Rahn nodded. ‘Don’t worry. I’ve involved you
in this as far as I want to. I’ll call you if I need you to find out anything
else. You can be my man on the ground.’

‘So be it! I’m at your beck and call. Bravura
at a distance, that’s my style. But I’ll see you off at the station, at least.’

‘Only because you’re curious, La Dame!’

‘Yes, it’s a miracle, isn’t it, that curiosity
can survive a formal education.’

Rahn paid the bill and before they left the
café, he took a glance around for the man with the forgettable face. His table
was empty, a half-full glass and a cigarette paper the only evidence that he
had been there at all.

8
A Bird in the Hand
‘Never look for birds of this year in the nests of the last.’ Miguel de
Cervantes, Don Quixote

That night the desk clerk interrupted Rahn’s
dinner. There was a phone call for him and he decided to take it in his room.

He wondered if the call was from Weisthor and
how he could possibly know where he was staying, since he hadn’t called him
yet. Walking up the stairs, he considered what he would say to the man. Was
Weisthor part of that inner circle, one of Hitler’s ritters? There was no way
of knowing and so he decided to listen and say little.

In his room, Rahn picked up the receiver,
expecting to hear Weisthor’s rumbustious voice. Instead, the voice that greeted
him was French, polished and courteous.

‘Monsieur Rahn?’

Rahn paused. ‘I am he.’

‘I hope you are enjoying your stay in Paris?’

‘To whom am I speaking?’

‘This is just a courtesy call. We have a
mutual friend whom you met on the train.’
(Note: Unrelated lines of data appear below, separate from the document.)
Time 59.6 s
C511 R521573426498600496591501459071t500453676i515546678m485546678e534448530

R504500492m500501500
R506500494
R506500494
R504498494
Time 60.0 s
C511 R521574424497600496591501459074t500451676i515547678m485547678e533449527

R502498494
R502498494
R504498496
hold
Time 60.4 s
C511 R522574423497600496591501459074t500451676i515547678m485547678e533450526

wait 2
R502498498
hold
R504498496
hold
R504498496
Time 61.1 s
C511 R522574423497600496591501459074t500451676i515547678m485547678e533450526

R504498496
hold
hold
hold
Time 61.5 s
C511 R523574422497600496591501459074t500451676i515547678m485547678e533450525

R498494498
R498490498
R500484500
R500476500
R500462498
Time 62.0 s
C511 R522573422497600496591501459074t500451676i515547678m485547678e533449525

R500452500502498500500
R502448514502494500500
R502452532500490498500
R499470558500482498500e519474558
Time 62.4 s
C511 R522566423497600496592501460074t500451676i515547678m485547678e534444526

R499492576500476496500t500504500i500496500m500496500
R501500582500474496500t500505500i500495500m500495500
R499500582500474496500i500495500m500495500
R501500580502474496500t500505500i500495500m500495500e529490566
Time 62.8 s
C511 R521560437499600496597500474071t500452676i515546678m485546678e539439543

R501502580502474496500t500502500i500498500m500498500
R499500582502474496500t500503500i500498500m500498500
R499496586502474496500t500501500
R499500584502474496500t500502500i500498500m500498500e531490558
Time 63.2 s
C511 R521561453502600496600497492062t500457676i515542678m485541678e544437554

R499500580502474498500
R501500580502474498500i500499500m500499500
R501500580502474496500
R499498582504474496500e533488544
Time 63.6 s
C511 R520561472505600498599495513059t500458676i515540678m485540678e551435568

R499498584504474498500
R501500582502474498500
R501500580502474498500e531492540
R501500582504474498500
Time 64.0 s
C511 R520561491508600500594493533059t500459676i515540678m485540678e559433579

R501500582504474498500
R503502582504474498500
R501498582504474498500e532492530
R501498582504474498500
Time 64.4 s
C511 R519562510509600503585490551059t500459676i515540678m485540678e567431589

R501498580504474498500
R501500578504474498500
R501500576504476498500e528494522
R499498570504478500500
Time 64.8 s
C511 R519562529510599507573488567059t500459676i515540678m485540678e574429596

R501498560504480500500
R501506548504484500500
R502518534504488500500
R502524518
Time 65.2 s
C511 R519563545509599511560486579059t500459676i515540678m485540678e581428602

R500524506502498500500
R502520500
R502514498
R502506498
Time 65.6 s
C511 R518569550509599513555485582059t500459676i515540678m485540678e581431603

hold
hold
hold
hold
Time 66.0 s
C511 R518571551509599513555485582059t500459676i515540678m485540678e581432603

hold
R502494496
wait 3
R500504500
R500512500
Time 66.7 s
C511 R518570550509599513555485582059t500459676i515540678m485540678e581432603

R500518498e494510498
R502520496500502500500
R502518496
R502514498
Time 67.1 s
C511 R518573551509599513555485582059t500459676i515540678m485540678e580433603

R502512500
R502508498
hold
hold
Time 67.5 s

Rahn swallowed. ‘Yes, I remember him.’

‘He asked me to call and see how you are
getting on.’

‘Just fine, thank you.’

‘We know you have to . . . tie a few loose
ends before your journey to the south and we just wanted to wish you well. Will
you be keeping your appointment with Plantard tomorrow?’

Rahn hesitated. ‘I expect so.’

‘That is for the better, we think. It is
important to have the right information, you know, to understand the lay of the
land. Now, it may have occurred to you that you might just lose yourself in the
south. I would advise you to think again. You are not travelling light. Running
is quite difficult when you have a ball and chain attached to your legs.’

A ball and chain?

‘Soon you will be hearing from us again. In
the meantime we rely on you to follow your plans and to do what you do best. Just
one word of warning: keep a lookout for wolves.’

‘Who are you working for?’ Rahn asked.

There was a long silence, then: ‘The name is
on the card. I bid you a good night and a safe journey.’

Rahn put the phone down, his limbs drained of
blood. He had been followed, after all! He took out the card and read the name
– Serinus. Whoever these people were, they weren’t going to make it easy
for him to disappear. A ball and chain! Yes indeed, he was shown, once again,
that he was not free and he would have to make a decision. He sat on the bed
and loosened his tie, and wished that he had a brandy.